Magical Green Elephants: Pagan Finance

It seems like pagans only talk about money when someone is attempting to raise funds and, quite frankly, that isn’t enough. Many pagans are on low incomes, one income, or no regular income, but still need to find ways to build assets, achieve some form of financial security, and, with time, create something they can pass on to their children.

Please bear in mind, I am not a finance professional. I’m just a chick with a love of finance and markets who started seriously looking at where her money was going on $24k a year. I had bills to pay and was, often, barely able to put gas in my car, but I had to nail down sound financial habits fast. I got the thumbs up from a friend on Google+; should I write blog posts about basic finance aimed at the pagan community, he would read them.

This one’s for you love.


First things first, if you do not have a savings account stop reading right now and open one. I have one with ING Direct, but there are a couple of great banks that offer passable interest rates on savings and allow you to automatically debit savings from your checking account.

ING Direct

Ally Bank

These are just two examples of online-only banks that provide FDIC insured savings accounts. ING often has some kind of deal where, if you open an account with $50, they will deposit $50. That’s a 100% match y’all and it’s free money. It’s also not a sham. I did, in fact, receive my $50 bonus for both my savings and Sharebuilder accounts with them. (A total of $100)

If you want to do your own investigation (and you should) to find an online bank, or local one, that will best meet your needs check out Bank Rate for objective comparisons of what banks have to offer. If you’re interested in joining a credit union, A Smarter Choice can help locate a union you qualify for.

If you’re like me and sometimes can’t resist the urge to buy that one little thing just because you have the funds, a savings account with an online only bank may be a good set up, especially since it can take upwards of 3 days to get your money back into your checking account. (Which gives me plenty of pause to wonder if the transfer is actually WORTH dipping into my savings.)

Even if you only have $5 in your account, to your name, put $1 in savings and pay yourself first. My Wells Fargo Way to Save account puts a dollar into savings every time I swipe my debit card. Not only is this relatively easy, but it quickly adds up; especially if you’re one to do a lot of swiping.

The next step I had to take was the nasty B-word. Budget. This is an ever changing process, so once I started budgeting I became very aware of when I let my budget slip…a little. In my opinion, one of the things that dooms many people is the desire to over budget, every penny, of every waking moment and this just isn’t realistic. Give yourself wiggle room and be honest about your expenses. The best way to do this may be a spending diary. For me, it was keeping receipts. One little stop at Barnes and Noble, another at Game Stop, a third at Microcenter and next thing you know I have a purse full of receipts that I have to look at and plug into software when I get to my desk.

This is, often, easier to overlook when purchasing online, but printing your orders and accounting for them may divulge impulsive spending habits, emotional spending, or just plain bad money management.
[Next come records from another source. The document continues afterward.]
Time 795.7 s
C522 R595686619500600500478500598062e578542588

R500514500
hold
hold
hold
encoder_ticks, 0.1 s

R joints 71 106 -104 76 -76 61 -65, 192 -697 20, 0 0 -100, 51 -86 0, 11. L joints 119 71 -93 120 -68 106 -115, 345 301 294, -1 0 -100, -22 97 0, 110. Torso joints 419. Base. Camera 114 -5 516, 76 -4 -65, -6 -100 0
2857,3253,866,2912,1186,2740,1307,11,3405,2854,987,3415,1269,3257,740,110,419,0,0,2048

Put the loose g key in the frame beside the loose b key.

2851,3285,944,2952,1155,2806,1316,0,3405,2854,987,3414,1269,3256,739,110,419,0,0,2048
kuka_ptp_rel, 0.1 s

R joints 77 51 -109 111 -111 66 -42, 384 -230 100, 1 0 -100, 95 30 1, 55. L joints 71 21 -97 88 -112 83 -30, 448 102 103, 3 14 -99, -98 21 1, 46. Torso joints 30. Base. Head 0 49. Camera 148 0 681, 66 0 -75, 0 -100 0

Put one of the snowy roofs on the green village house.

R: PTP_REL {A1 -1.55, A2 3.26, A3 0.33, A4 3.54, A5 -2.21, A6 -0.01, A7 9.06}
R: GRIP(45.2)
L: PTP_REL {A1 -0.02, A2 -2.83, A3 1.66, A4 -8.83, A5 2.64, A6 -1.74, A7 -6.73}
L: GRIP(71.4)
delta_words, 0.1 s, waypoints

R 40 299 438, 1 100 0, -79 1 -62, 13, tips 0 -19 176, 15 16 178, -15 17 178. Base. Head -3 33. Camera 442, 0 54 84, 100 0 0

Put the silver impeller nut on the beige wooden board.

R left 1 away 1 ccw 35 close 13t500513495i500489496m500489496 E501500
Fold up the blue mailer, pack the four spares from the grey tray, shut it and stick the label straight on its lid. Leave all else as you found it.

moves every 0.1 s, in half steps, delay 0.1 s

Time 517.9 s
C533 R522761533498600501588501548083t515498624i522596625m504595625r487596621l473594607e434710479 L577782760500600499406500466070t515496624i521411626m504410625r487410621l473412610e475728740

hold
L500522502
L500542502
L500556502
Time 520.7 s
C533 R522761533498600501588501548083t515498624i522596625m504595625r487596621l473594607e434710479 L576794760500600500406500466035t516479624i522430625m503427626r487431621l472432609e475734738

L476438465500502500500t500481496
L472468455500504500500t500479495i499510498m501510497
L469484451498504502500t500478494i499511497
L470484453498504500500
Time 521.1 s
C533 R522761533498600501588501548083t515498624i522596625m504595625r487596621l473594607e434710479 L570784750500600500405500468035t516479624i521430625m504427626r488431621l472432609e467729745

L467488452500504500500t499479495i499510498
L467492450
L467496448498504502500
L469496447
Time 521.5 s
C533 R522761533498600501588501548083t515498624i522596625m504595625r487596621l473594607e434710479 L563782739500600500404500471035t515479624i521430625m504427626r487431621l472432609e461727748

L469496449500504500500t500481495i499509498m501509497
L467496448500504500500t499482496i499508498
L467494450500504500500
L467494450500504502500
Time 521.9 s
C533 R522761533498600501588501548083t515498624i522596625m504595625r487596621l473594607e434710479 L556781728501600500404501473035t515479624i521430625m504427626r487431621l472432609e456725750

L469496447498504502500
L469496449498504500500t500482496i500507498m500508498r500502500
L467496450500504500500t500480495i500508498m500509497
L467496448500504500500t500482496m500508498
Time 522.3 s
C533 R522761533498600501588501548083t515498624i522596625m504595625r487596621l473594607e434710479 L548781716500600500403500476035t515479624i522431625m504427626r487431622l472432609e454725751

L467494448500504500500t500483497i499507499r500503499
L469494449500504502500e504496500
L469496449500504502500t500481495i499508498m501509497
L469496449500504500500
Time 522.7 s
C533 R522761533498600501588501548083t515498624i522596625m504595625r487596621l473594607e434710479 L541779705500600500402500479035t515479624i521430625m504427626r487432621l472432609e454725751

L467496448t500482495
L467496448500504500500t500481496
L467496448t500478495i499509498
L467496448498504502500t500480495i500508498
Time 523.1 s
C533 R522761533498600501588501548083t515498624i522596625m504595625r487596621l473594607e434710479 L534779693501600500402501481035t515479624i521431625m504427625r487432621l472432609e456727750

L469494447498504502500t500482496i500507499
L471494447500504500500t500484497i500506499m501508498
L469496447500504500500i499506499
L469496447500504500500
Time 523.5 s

A few of my favorite, personal, finance websites are Budgets Are Sexy, Money Ning, and Get Rich Slowly. The posts are informative and written in lay person; so no calculations are necessary when reading. Don’t get me wrong, I like math, but I don’t like math that much.

Money Ning, and many other sites, offer free budgeting templates for most software platforms, so there really is no reason to not get a handle on one of the main things we consumers tend to have an issue with; our spending. Finally, planning for the future, emergencies, and even retirement is not just the privilege of the upper middle class. Putting away for a rainy day could, ultimately, be the difference between a small bump and a major pothole should an emergency arise.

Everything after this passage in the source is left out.